Thanks Jacek for quick response.
Due to our system constraints, we can't move to Structured Streaming now.
But definitely YARN can be tried out.

But my problem is I'm able to figure out where is the issue, Driver,
Executor, or Worker. Even exceptions are clueless.  Please see the below
exception, I'm unable to spot the issue for OOM.

20/05/08 15:36:55 INFO Worker: Asked to kill driver
driver-20200508153502-1291

20/05/08 15:36:55 INFO DriverRunner: Killing driver process!

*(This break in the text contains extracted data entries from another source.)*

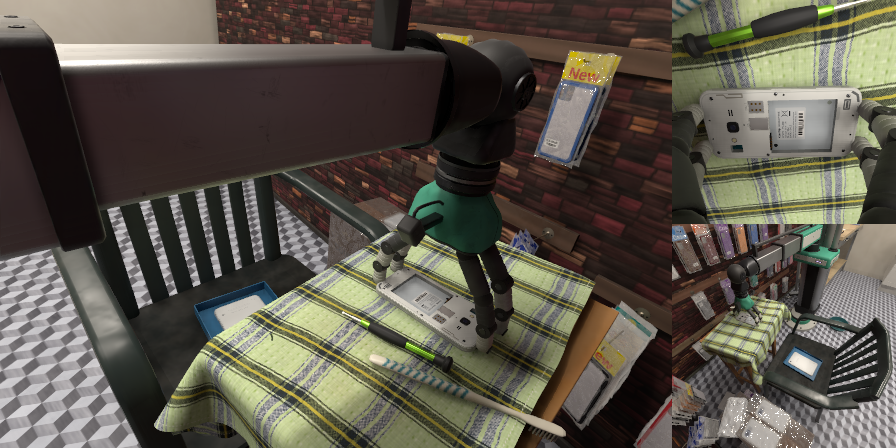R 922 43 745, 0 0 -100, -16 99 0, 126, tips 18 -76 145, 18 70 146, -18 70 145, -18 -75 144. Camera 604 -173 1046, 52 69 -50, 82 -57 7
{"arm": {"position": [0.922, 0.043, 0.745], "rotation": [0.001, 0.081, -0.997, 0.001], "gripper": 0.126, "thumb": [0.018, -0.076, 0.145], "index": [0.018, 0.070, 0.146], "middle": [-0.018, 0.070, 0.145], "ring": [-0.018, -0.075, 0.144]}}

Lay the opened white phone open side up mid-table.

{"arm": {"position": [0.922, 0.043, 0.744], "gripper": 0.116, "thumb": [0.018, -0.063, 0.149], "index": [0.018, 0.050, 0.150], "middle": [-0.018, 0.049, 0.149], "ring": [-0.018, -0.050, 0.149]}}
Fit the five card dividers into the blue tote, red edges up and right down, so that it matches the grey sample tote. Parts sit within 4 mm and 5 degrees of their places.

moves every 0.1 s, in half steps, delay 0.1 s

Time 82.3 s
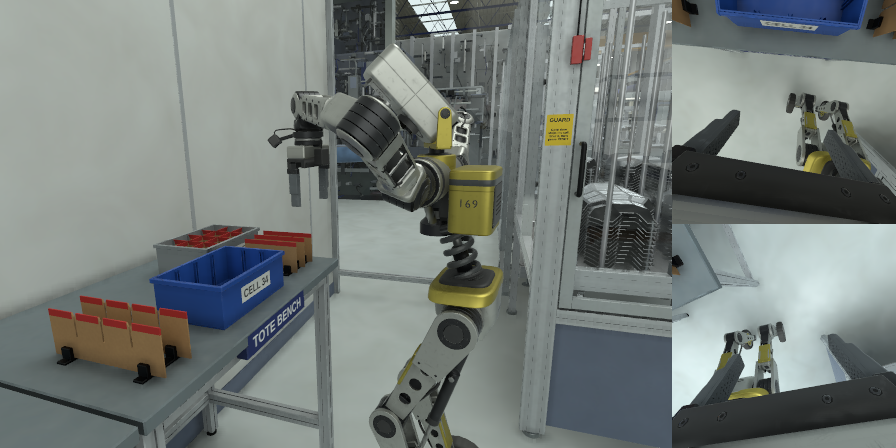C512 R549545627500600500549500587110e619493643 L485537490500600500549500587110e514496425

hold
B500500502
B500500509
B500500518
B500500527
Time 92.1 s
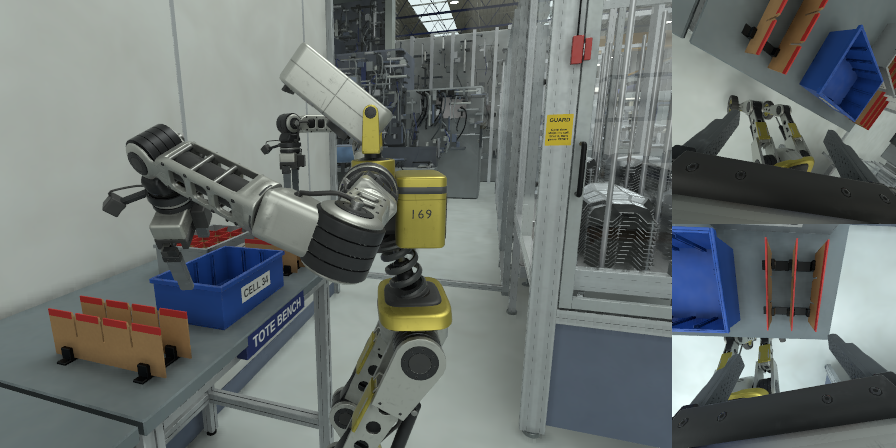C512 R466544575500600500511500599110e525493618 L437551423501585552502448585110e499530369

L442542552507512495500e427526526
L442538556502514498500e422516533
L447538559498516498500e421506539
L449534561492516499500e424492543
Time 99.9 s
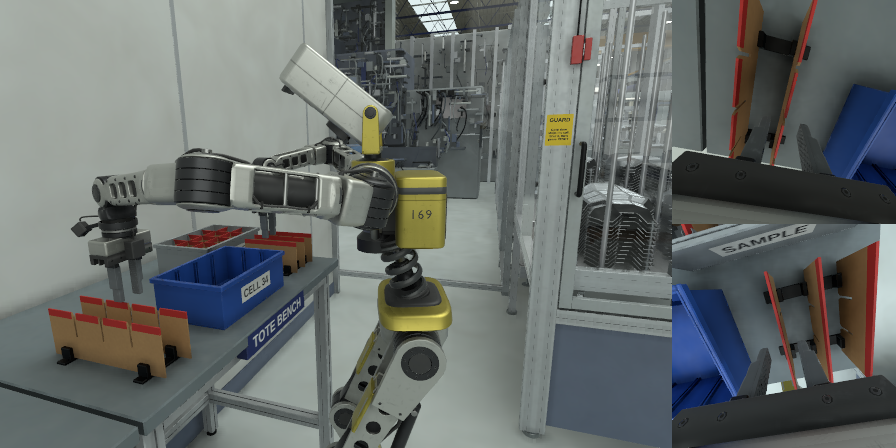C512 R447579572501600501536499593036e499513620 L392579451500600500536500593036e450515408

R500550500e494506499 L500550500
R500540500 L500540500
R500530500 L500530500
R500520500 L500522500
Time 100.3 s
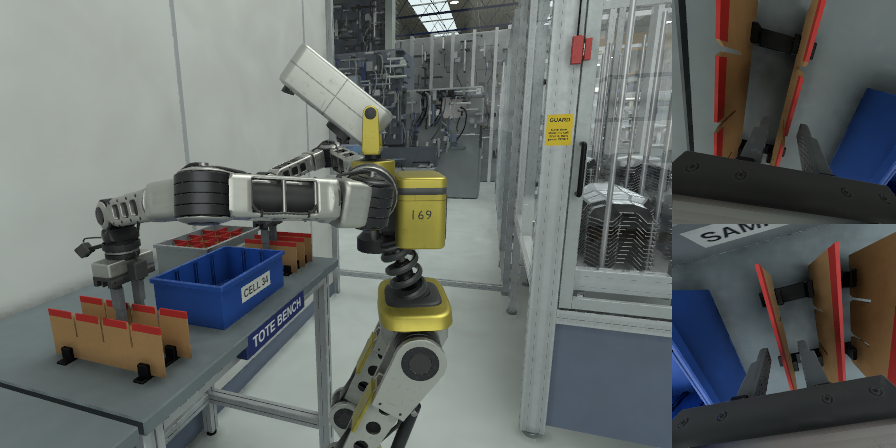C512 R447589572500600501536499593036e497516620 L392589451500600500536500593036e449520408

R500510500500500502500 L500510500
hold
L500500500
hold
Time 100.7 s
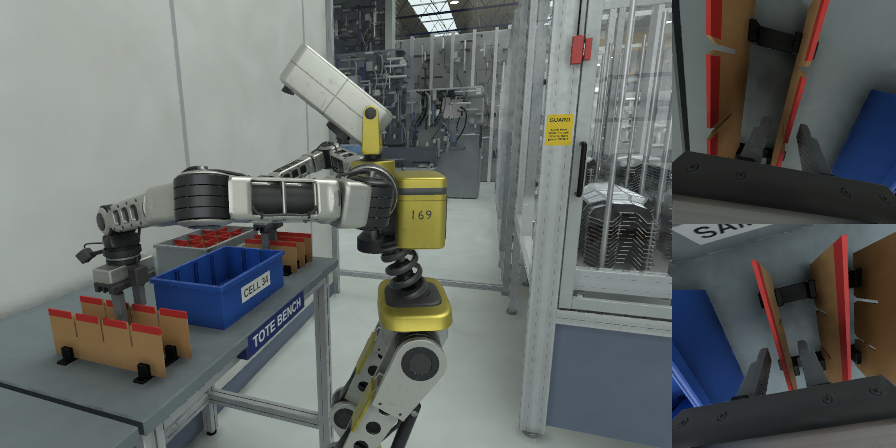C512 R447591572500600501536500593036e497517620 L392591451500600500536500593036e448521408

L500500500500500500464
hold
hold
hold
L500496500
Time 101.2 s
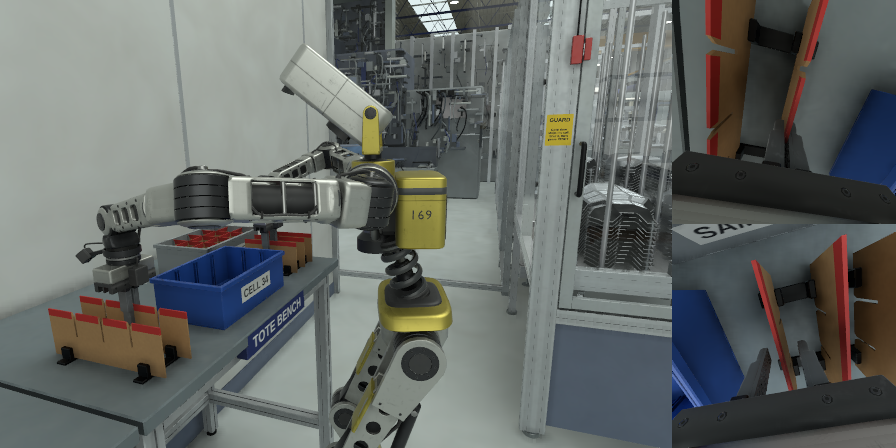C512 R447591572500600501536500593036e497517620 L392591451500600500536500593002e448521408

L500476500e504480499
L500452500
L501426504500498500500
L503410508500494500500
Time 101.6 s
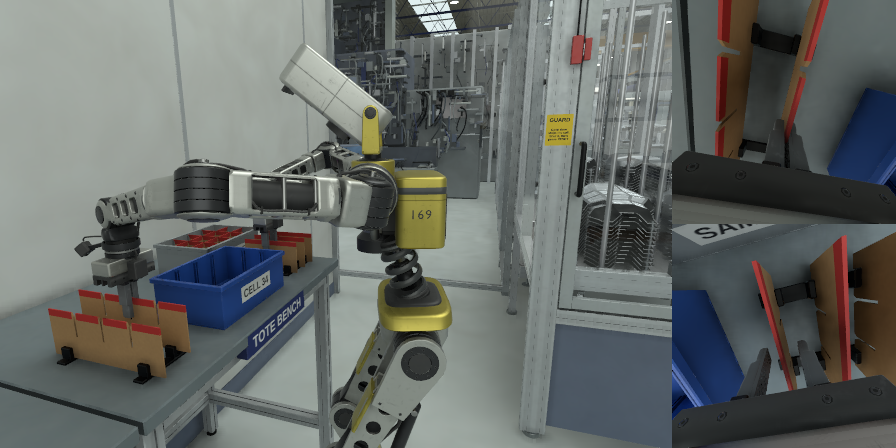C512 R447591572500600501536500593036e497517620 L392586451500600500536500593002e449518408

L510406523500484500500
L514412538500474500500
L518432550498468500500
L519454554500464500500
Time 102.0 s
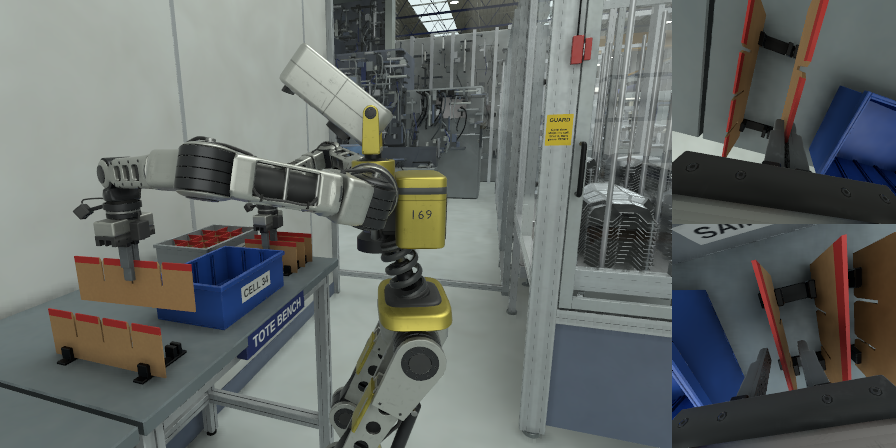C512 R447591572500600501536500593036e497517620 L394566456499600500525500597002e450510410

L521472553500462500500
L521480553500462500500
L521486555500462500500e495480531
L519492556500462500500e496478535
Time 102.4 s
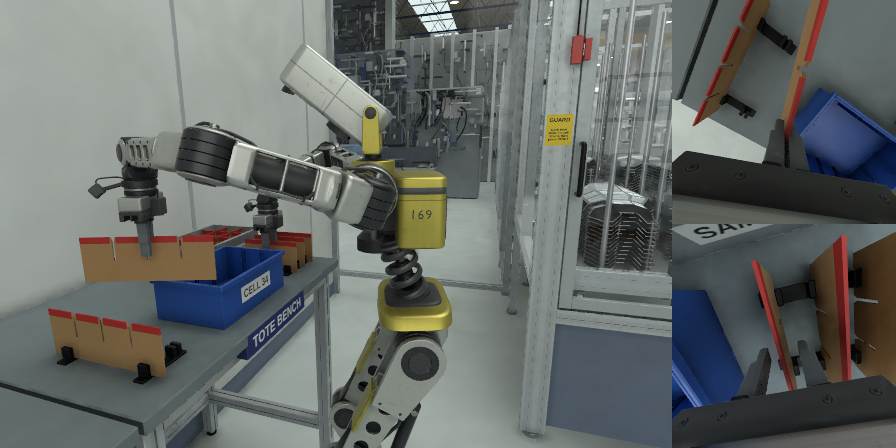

20/05/08 15:36:55 INFO CommandUtils: Redirection to
/grid/1/spark/work/driver-20200508153502-1291/stderr closed: Stream closed

20/05/08 15:36:55 INFO CommandUtils: Redirection to
/grid/1/spark/work/driver-20200508153502-1291/stdout closed: Stream closed

20/05/08 15:36:55 INFO ExternalShuffleBlockResolver: Application
app-20200508153654-11776 removed, cleanupLocalDirs = true

20/05/08 15:36:55 INFO Worker: Driver driver-20200508153502-1291 was killed
by user

*20/05/08 15:43:06 WARN AbstractChannelHandlerContext: An exception
'java.lang.OutOfMemoryError: Java heap space' [enable DEBUG level for full
stacktrace] was thrown by a user handler's exceptionCaught() method while
handling the following exception:*

*java.lang.OutOfMemoryError: Java heap space*

*20/05/08 15:43:23 ERROR SparkUncaughtExceptionHandler: Uncaught exception
in thread Thread[dispatcher-event-loop-6,5,main]*

*java.lang.OutOfMemoryError: Java heap space*

*20/05/08 15:43:17 WARN AbstractChannelHandlerContext: An exception
'java.lang.OutOfMemoryError: Java heap space' [enable DEBUG level for full
stacktrace] was thrown by a user handler's exceptionCaught() method while
handling the following exception:*

*java.lang.OutOfMemoryError: Java heap space*

20/05/08 15:43:33 INFO ExecutorRunner: Killing process!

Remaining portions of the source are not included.